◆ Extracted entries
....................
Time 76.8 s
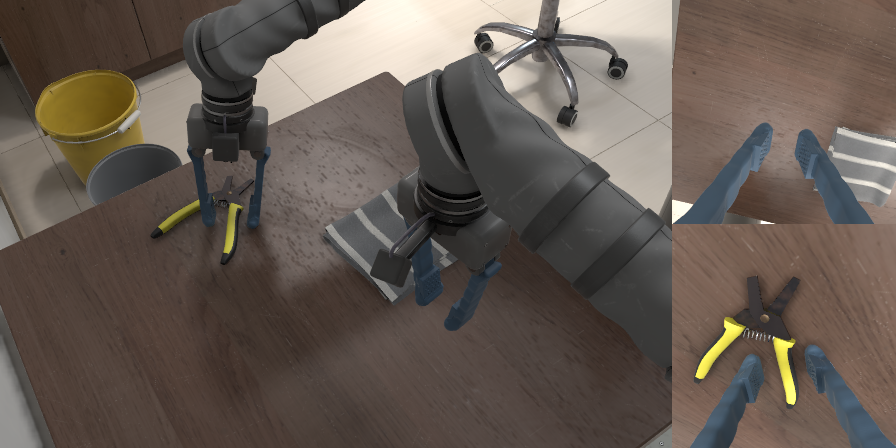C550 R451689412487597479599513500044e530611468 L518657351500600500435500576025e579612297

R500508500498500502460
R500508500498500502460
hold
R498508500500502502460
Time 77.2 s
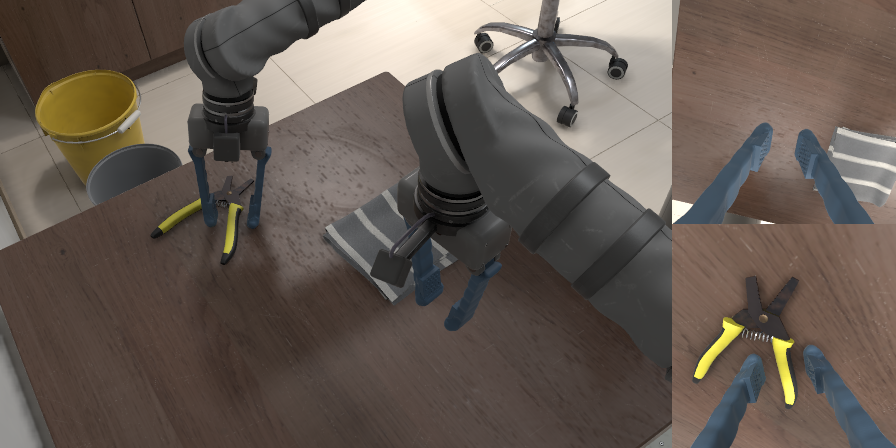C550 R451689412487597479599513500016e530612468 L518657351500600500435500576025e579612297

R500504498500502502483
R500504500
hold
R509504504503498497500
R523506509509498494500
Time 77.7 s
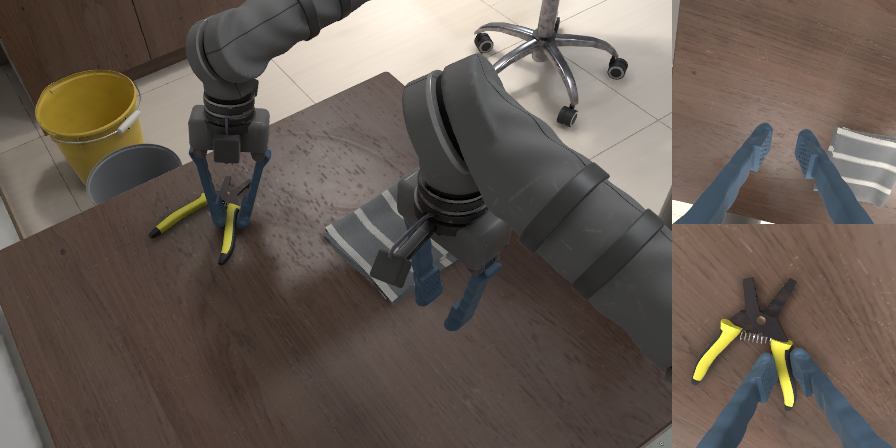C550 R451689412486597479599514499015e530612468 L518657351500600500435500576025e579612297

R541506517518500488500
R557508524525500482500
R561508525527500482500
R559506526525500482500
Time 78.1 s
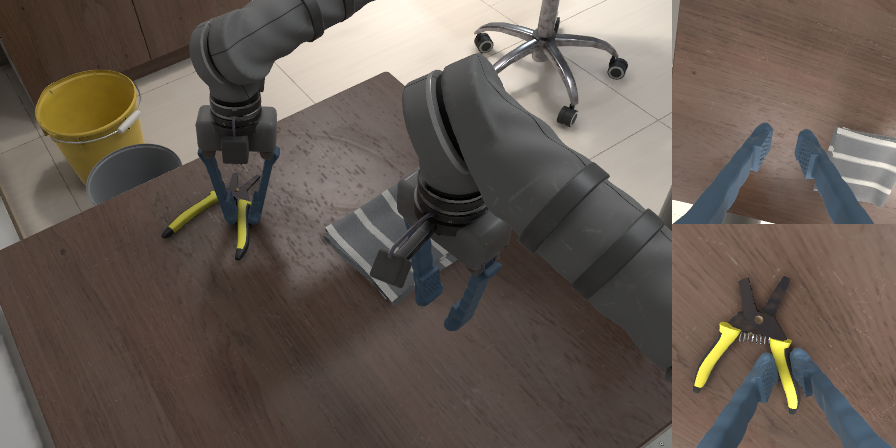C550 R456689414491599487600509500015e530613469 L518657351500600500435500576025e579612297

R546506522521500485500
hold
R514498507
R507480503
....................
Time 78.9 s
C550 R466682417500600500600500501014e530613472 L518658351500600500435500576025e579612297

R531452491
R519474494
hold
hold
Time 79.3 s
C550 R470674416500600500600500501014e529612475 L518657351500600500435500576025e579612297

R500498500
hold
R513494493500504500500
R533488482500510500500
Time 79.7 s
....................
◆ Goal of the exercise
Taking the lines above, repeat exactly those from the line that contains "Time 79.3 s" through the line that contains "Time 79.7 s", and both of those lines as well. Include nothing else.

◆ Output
Time 79.3 s
C550 R470674416500600500600500501014e529612475 L518657351500600500435500576025e579612297

R500498500
hold
R513494493500504500500
R533488482500510500500
Time 79.7 s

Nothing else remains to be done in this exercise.